Template:305inprogress

Background

The Mattole Valley Community Center is looking to install a rainwater catchment system on site in Petrolia, California. The Mattole Board of Directors is interested in having a working rainwater catchment system to water a community garden and also to utilize the project for community outreach and education about the benefits of appropriate technology. This project is starting in January of 2012 and is projected to be finished by May 2012.

Problem statement

The objective of this project is to catch rainwater from the roof of the Mattole Valley Community Center in Petrolia. The water storage will help water and accommodate extra irrigation for a flower garden located on site. This project will be a demonstration for the local community and other organizations to learn about the benefits of rain water catchment, visually show the rain water catchment process, and along with the utilization of the instructions laid out on this Appropedia site other individuals will potentially be able to produce a system for their own usage.

Ideas for the future

Options to educate also include the creation of an instructional pamphlet or on site graphic image board that explains details on the project or how to make your own system.

Project Evaluation Criteria

The following Criteria will be used to assess the success of this project.

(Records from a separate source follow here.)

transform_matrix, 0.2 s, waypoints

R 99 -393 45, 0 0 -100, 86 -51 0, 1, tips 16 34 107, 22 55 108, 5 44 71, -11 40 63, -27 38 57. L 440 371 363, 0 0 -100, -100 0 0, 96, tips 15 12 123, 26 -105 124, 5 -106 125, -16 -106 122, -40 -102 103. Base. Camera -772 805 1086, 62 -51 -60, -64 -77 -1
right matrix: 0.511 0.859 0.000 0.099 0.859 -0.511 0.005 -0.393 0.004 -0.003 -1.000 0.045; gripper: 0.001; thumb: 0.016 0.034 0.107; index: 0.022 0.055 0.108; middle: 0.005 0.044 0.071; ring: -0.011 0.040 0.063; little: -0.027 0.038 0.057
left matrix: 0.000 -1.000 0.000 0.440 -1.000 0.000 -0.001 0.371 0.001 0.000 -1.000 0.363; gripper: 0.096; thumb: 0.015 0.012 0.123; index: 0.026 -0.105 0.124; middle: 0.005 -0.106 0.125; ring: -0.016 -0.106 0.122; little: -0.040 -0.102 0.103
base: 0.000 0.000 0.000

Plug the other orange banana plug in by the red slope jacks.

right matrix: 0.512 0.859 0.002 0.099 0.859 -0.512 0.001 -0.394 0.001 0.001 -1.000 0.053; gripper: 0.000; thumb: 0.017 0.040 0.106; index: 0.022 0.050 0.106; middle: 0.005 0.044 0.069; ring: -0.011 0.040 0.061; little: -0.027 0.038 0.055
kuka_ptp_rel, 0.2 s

These criteria were chosen based on the suggestions of the project coordinator as well as the diligent students who are working on the catchment system. The scale (1-10) represents the importance level of meeting the constraint of each listed criteria.


Literature Review

This is a review of the available literature pertinent to rainwater catchment/harvesting systems.

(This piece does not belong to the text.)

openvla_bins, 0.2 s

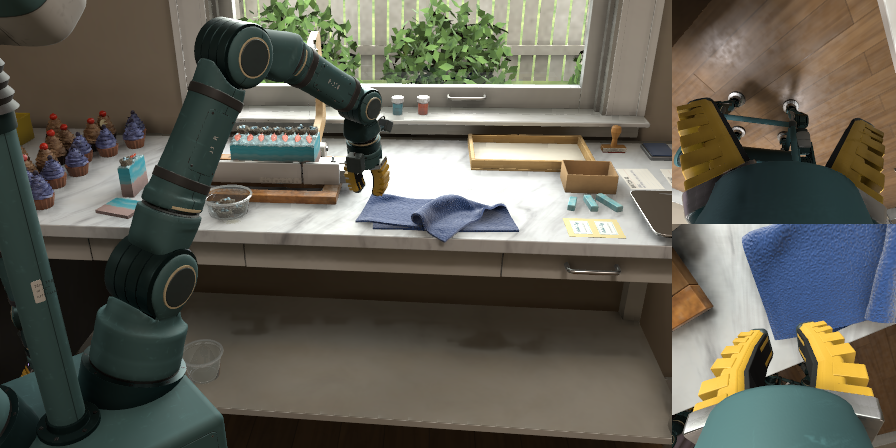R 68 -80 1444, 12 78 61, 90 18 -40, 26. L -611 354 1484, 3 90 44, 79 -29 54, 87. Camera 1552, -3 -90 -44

Overview & History of Rainwater Catchment

Rainwater catchment (rainwater harvesting) is an age-old technique of capturing precipitation and water run-off, and storing it for future usage. Various methods are used in rainwater catchment - from primitive construction to elaborate systems - depending on factors such as budget, usage, climate and geographical location. The captured run-off supplies societies and individuals with a fresh water source and helps enable sustainable living. These catchment methods have been practiced for thousands of years, recoded as far back in time as ancient Rome, where courtyards were paved and residencies had individual cisterns to capture rainwater. [1]
Globally, many civilizations are shaping their cultures and becoming keener on ecological modernization, which favors rainwater catchment and other appropriate technologies. Some regions have mandated collection of rainwater, such as in Gold Coast, Australia, where the City Council declared that all new homes past 2007 must have rainwater catchment set-up for non-potable usage. [2] Laws such as these prove rainwater catchment is an important and necessary tool for many areas in the world.
Rainwater catchment is mostly used in areas that are; arid or semi-arid, and that may not have a constant flow of run-off annually; areas that are dependent on a local, nearby stream or river; and when the catchment area, volume of storage and capital investment in the system is usually small-scale [3]

Capturing

There are different ways to capture rainwater, and the most common systems are: roof catchment, ground catchment and rock catchment.
The following efforts of research have been focused on roof catchment systems, which are the most common. There are three main parts to this system, a catchment surface, a gutter and a down spout, and a tank. [4] “Rainwater collection systems use gravity to do the work, making these systems easy to use and inexpensive. Rainwater collects into large cisterns, barrels or roof top tanks connected to a down spout that carries it to a holding tank on or under the ground.” [5]
Roof Materials:
Galvanized corrugated iron sheets, corrugated plastic or tiles are all good catchment surfaces, as well as thatched roofs with the right type of palm (like coconut), and roofs with asbestos or lead based paints should not be used. [6]
The amount of rainwater available to collect for supply depends on the amount of rainfall, the area of the catchment and the runoff coefficient, which is usually considered to be 0.8, based off of factors such as leakage, evaporation, etc.. [6]
Here are a few methods to calculate the amount of runoff/rainwater catchment supply available:

  • One equation that demonstrates the amount of supply available: S = R x A x C

Where S = Rainwater Supply, R = Mean annual rainfall, A = roof area in sq meters and C = the runoff coefficient.

Graphical Method
Obtaining Mean monthly roof runoff. This is calculated from Mean monthly rainfall times roof area catchment. Graphing on a monthly basis can display how much water you have during the year to use. A line representing usage can be draw on the graph to show the extra and the insufficiency's in your system and at what month of the year they will occur. In order to determine potential rain water supply reliable rain fall data are required preferably for a period of at least 10 years.[7] Note, in mountainous regions considerable rainfall variations can occur over short distances.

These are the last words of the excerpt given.